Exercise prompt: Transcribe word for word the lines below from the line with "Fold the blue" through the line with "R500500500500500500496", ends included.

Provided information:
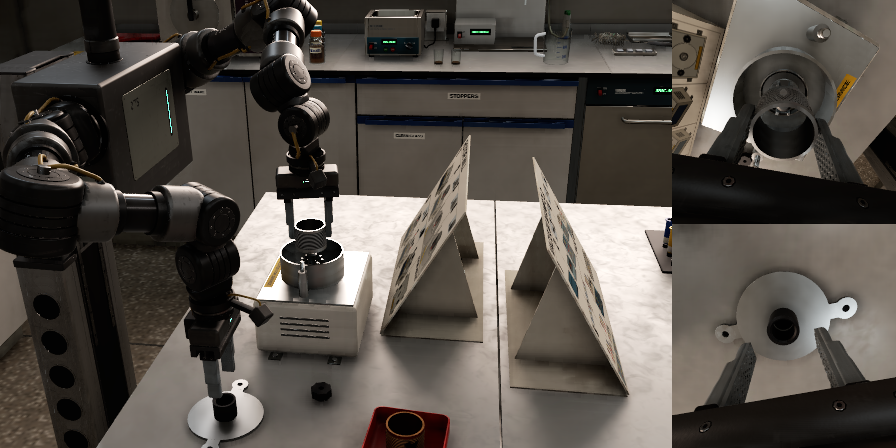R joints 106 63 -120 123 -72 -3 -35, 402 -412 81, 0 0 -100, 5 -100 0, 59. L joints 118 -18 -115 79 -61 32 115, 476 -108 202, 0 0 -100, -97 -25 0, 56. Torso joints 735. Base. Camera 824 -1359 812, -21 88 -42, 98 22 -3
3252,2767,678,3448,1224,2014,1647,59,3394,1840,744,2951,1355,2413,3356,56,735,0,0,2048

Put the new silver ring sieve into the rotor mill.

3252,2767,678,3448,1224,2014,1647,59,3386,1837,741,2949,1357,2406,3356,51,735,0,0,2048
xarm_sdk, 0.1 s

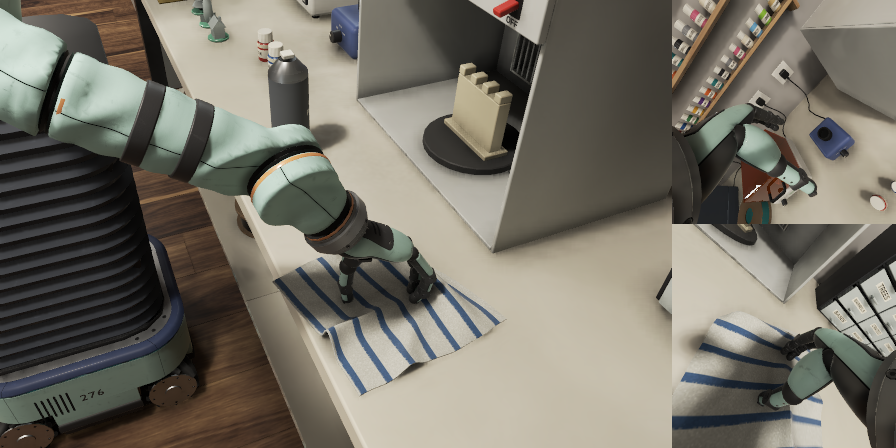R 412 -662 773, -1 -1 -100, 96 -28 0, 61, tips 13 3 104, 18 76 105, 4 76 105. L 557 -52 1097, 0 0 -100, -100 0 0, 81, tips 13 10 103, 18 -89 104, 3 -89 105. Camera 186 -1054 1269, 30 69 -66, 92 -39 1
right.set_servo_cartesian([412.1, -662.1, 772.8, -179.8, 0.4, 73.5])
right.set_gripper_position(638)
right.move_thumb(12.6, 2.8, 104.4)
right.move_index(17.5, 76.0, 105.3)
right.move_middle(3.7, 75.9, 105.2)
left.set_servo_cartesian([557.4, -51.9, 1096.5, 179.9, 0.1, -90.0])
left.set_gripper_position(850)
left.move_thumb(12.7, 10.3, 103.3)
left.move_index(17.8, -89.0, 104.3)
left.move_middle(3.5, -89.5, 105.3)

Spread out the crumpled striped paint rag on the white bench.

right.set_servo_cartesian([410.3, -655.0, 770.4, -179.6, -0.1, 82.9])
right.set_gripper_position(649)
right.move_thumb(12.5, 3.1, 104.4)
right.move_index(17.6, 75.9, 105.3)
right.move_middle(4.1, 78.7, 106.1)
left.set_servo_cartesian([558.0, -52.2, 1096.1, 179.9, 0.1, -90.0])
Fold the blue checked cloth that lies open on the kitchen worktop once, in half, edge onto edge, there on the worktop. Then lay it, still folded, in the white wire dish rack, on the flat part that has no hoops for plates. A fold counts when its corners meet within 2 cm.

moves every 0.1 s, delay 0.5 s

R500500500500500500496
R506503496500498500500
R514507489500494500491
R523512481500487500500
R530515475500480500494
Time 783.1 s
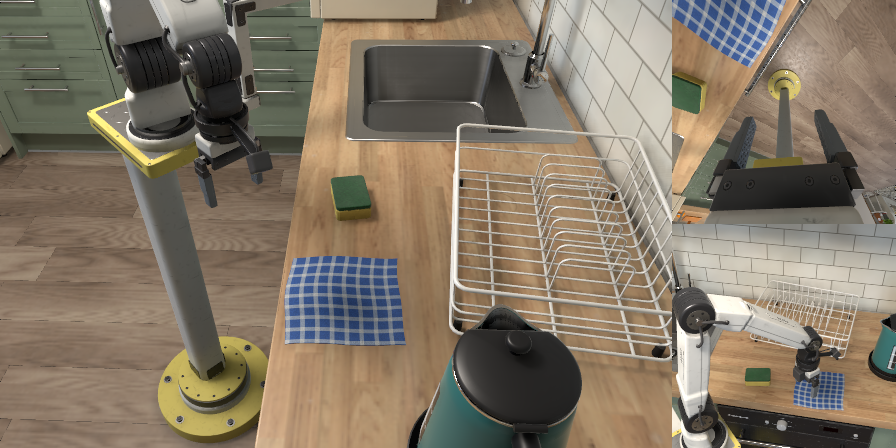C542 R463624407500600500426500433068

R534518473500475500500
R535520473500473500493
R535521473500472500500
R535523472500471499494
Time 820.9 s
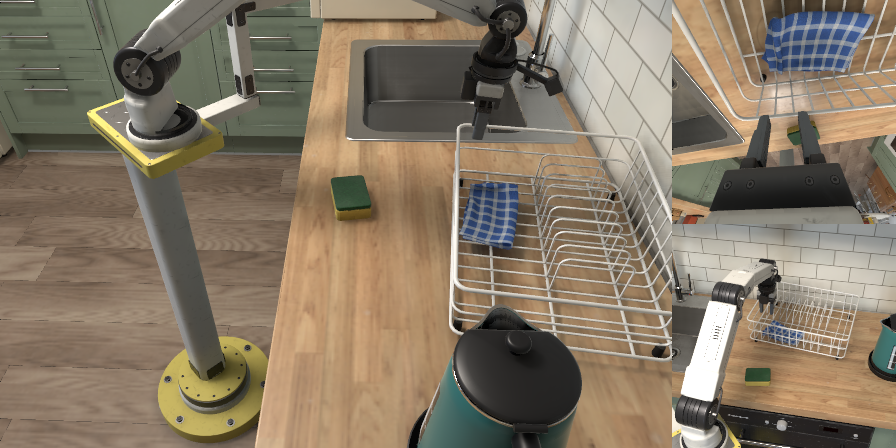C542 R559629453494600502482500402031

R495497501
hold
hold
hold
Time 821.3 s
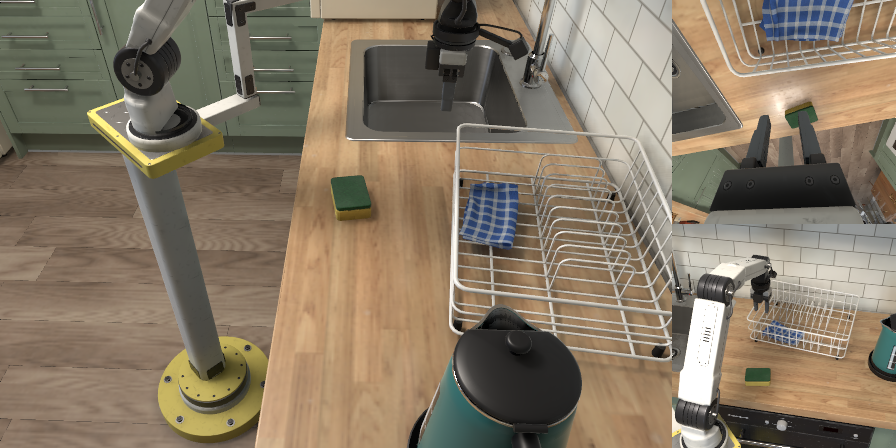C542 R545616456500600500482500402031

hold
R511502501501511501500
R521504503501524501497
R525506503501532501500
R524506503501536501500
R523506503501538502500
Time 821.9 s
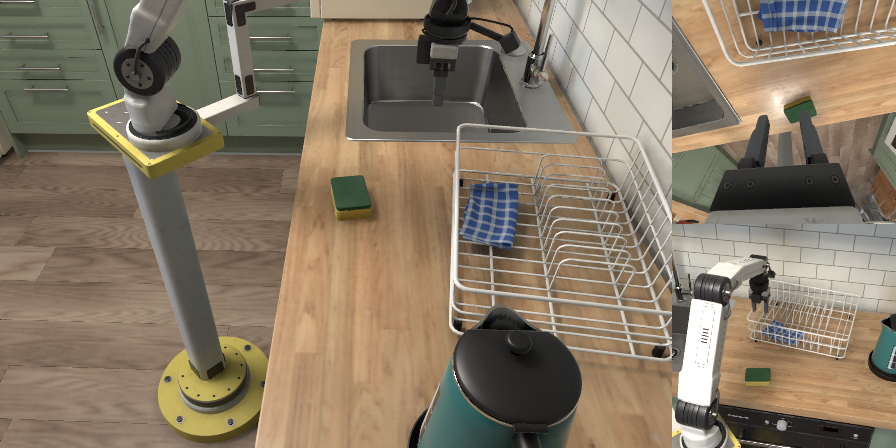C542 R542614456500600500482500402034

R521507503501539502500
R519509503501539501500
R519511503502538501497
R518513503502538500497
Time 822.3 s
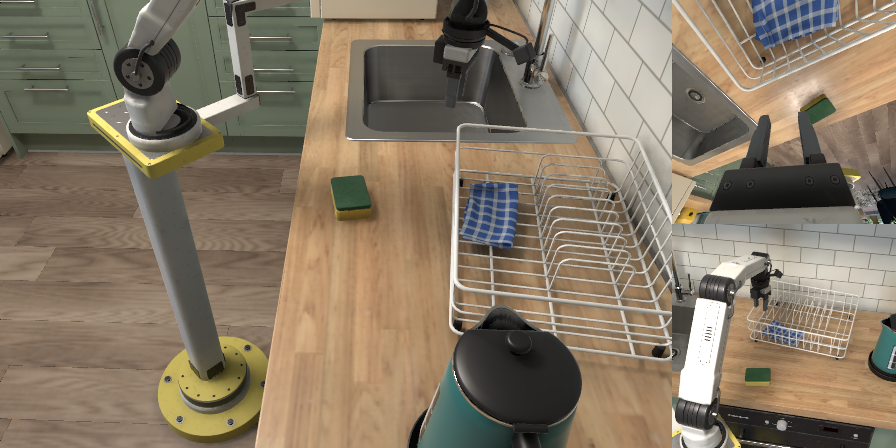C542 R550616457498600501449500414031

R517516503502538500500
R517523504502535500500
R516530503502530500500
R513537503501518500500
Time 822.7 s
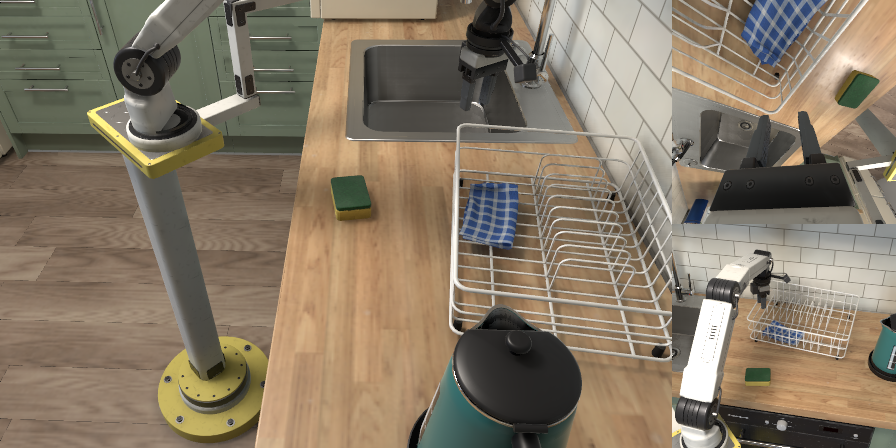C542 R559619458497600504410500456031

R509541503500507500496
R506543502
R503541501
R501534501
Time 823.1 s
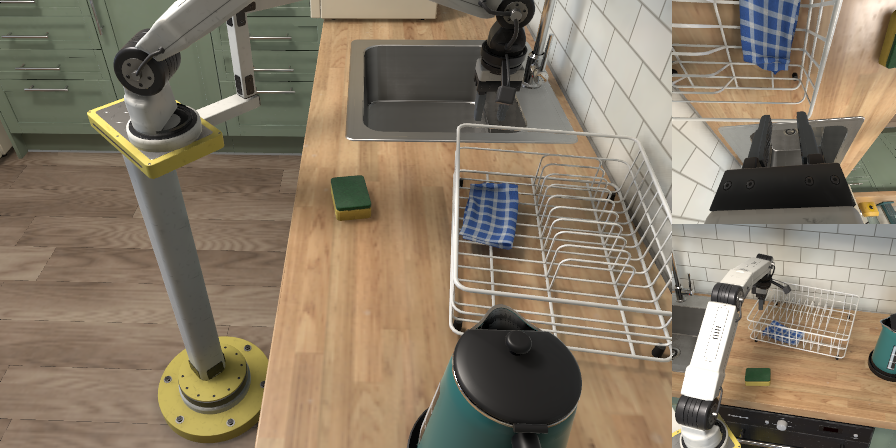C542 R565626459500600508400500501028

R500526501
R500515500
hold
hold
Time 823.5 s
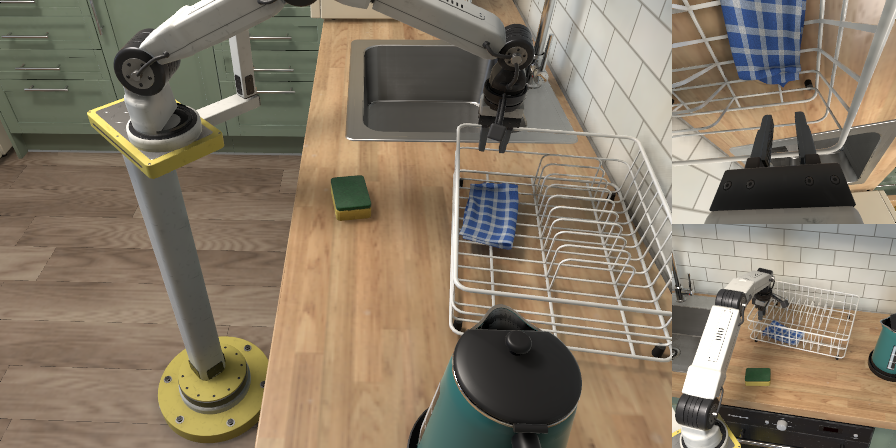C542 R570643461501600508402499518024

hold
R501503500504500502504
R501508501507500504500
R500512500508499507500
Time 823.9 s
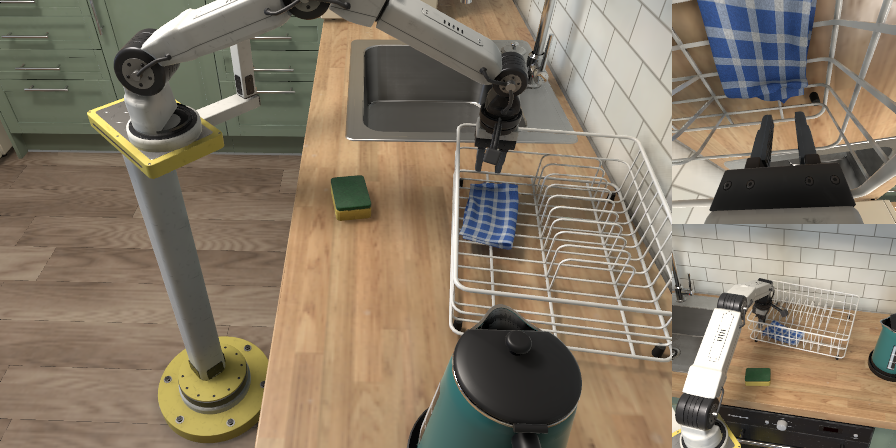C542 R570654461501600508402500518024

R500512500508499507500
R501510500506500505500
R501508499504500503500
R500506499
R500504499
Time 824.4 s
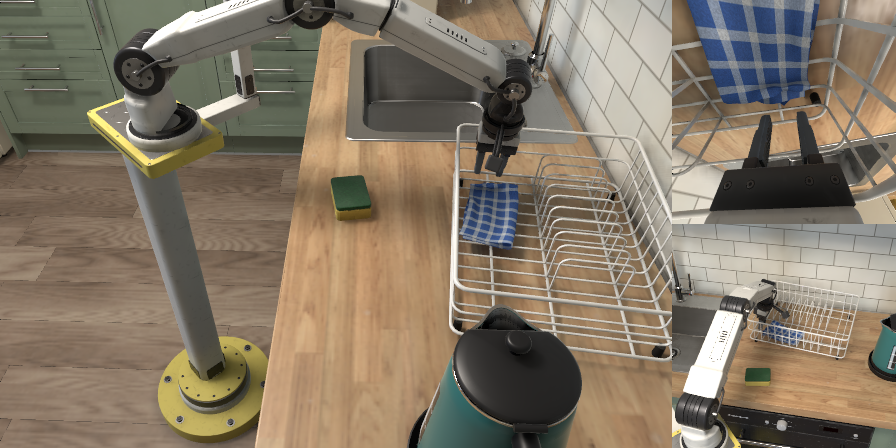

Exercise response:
Fold the blue checked cloth that lies open on the kitchen worktop once, in half, edge onto edge, there on the worktop. Then lay it, still folded, in the white wire dish rack, on the flat part that has no hoops for plates. A fold counts when its corners meet within 2 cm.

moves every 0.1 s, delay 0.5 s

R500500500500500500496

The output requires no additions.